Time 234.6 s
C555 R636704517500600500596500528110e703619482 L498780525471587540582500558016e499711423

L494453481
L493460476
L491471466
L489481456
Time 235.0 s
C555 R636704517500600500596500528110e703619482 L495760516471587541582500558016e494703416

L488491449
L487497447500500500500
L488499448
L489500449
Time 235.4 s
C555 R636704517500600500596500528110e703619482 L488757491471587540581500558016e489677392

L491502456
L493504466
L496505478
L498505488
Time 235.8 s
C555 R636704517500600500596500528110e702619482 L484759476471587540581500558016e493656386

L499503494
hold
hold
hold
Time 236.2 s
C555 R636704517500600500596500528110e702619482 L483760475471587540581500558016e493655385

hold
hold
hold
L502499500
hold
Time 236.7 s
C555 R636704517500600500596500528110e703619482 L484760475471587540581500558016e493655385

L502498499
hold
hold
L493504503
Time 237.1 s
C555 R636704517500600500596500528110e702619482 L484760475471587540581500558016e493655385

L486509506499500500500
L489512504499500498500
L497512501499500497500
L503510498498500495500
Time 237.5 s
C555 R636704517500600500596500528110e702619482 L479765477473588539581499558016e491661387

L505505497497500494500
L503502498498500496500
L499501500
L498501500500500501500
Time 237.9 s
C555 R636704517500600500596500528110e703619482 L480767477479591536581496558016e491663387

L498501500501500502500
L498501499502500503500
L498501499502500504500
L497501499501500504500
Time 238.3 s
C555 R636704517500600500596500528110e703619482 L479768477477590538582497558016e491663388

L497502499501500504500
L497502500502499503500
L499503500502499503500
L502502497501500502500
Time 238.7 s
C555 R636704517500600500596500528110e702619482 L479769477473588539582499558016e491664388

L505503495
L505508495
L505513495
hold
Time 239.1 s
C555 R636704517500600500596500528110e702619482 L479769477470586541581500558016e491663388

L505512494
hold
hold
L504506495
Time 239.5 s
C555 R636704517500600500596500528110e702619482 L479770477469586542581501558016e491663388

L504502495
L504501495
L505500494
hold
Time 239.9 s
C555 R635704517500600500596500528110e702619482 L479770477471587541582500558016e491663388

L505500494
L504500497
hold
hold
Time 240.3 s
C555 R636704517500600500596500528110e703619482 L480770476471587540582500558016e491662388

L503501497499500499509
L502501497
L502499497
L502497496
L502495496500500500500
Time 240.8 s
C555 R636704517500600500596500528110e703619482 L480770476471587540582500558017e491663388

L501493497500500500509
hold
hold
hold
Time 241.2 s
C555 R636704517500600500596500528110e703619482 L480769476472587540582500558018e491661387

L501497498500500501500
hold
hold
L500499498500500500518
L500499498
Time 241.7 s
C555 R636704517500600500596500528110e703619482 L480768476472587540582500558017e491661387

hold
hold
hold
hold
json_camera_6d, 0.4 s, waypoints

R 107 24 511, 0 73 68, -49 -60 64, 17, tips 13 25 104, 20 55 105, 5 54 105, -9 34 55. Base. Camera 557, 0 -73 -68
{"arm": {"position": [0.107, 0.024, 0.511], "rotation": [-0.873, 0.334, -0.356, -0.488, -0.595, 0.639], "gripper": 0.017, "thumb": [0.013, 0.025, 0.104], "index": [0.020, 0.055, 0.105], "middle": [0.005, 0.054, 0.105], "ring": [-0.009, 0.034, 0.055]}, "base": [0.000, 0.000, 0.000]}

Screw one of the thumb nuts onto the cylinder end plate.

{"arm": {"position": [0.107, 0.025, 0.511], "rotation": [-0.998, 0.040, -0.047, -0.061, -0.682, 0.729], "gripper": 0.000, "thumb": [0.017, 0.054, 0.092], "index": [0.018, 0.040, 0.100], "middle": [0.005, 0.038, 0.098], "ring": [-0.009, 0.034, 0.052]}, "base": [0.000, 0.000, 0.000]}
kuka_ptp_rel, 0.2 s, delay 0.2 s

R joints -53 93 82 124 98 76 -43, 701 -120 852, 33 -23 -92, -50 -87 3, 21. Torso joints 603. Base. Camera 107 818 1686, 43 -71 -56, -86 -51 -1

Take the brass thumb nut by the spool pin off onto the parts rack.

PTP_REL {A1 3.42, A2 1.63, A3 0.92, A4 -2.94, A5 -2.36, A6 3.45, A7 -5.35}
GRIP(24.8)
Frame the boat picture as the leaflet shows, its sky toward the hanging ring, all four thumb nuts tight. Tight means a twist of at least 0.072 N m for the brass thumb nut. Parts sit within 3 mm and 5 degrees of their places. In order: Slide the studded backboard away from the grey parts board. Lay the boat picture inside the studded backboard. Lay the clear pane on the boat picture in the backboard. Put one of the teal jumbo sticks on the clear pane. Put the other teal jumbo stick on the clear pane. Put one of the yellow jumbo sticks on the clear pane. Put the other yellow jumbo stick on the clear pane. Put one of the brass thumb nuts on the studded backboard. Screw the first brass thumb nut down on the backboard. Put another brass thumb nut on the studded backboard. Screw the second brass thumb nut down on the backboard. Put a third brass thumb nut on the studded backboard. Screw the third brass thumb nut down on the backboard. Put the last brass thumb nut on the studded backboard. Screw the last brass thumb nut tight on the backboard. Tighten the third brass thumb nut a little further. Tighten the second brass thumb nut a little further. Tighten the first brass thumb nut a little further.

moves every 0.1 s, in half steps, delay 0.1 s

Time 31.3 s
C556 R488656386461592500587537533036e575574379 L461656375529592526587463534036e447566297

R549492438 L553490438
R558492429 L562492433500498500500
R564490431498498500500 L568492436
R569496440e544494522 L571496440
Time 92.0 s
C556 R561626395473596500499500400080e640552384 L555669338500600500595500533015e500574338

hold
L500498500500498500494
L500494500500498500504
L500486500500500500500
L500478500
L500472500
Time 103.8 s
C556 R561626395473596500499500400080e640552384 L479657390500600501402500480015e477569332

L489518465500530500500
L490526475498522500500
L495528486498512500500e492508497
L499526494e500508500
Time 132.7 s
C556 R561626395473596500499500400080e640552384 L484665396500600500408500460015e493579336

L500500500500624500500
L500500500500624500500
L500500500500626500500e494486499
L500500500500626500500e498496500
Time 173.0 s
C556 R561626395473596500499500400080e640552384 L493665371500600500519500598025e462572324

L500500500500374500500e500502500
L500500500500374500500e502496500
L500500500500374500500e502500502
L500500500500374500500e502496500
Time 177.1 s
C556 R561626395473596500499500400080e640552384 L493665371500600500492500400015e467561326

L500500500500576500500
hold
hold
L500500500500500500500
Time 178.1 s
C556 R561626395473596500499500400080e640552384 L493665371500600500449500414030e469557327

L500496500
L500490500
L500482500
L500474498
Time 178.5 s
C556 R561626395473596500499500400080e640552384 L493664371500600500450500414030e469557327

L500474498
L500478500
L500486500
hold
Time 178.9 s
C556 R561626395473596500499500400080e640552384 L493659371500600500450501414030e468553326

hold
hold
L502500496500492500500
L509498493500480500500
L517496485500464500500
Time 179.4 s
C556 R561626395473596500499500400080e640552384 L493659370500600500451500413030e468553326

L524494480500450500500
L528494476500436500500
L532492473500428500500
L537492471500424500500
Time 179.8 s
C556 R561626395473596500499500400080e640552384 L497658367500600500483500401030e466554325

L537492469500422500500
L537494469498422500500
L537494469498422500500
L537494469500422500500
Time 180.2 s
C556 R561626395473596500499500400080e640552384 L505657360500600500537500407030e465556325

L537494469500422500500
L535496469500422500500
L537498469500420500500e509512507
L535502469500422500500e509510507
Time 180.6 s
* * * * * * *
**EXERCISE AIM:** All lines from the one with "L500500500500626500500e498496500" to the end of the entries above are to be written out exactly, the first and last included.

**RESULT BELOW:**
L500500500500626500500e498496500
Time 173.0 s
C556 R561626395473596500499500400080e640552384 L493665371500600500519500598025e462572324

L500500500500374500500e500502500
L500500500500374500500e502496500
L500500500500374500500e502500502
L500500500500374500500e502496500
Time 177.1 s
C556 R561626395473596500499500400080e640552384 L493665371500600500492500400015e467561326

L500500500500576500500
hold
hold
L500500500500500500500
Time 178.1 s
C556 R561626395473596500499500400080e640552384 L493665371500600500449500414030e469557327

L500496500
L500490500
L500482500
L500474498
Time 178.5 s
C556 R561626395473596500499500400080e640552384 L493664371500600500450500414030e469557327

L500474498
L500478500
L500486500
hold
Time 178.9 s
C556 R561626395473596500499500400080e640552384 L493659371500600500450501414030e468553326

hold
hold
L502500496500492500500
L509498493500480500500
L517496485500464500500
Time 179.4 s
C556 R561626395473596500499500400080e640552384 L493659370500600500451500413030e468553326

L524494480500450500500
L528494476500436500500
L532492473500428500500
L537492471500424500500
Time 179.8 s
C556 R561626395473596500499500400080e640552384 L497658367500600500483500401030e466554325

L537492469500422500500
L537494469498422500500
L537494469498422500500
L537494469500422500500
Time 180.2 s
C556 R561626395473596500499500400080e640552384 L505657360500600500537500407030e465556325

L537494469500422500500
L535496469500422500500
L537498469500420500500e509512507
L535502469500422500500e509510507
Time 180.6 s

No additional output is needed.